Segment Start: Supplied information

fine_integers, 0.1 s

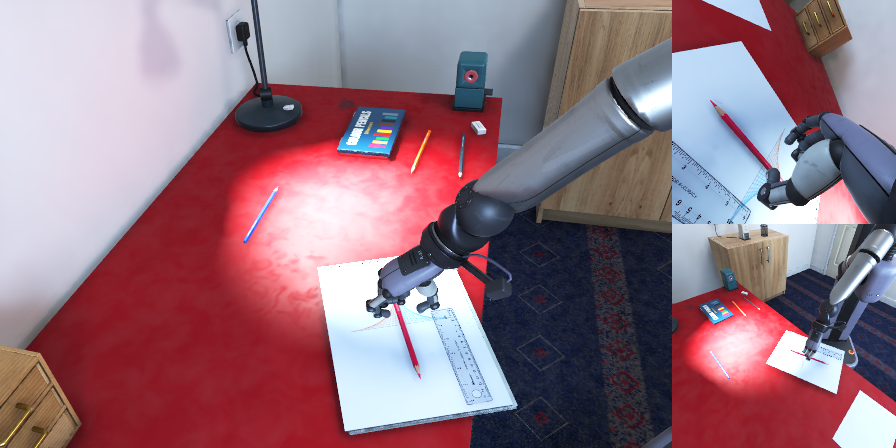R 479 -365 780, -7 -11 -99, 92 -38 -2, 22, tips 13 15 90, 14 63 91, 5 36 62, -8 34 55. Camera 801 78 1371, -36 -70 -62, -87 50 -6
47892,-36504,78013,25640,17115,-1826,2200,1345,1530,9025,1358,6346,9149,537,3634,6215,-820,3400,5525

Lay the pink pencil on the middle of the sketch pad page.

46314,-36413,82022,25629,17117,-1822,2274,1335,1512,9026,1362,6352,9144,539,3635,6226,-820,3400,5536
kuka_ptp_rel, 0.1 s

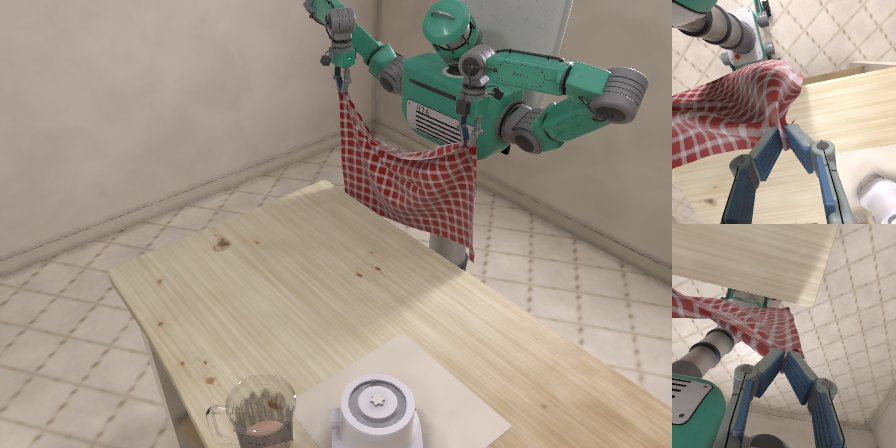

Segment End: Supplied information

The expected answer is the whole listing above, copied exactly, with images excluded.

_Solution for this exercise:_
fine_integers, 0.1 s

R 479 -365 780, -7 -11 -99, 92 -38 -2, 22, tips 13 15 90, 14 63 91, 5 36 62, -8 34 55. Camera 801 78 1371, -36 -70 -62, -87 50 -6
47892,-36504,78013,25640,17115,-1826,2200,1345,1530,9025,1358,6346,9149,537,3634,6215,-820,3400,5525

Lay the pink pencil on the middle of the sketch pad page.

46314,-36413,82022,25629,17117,-1822,2274,1335,1512,9026,1362,6352,9144,539,3635,6226,-820,3400,5536
kuka_ptp_rel, 0.1 s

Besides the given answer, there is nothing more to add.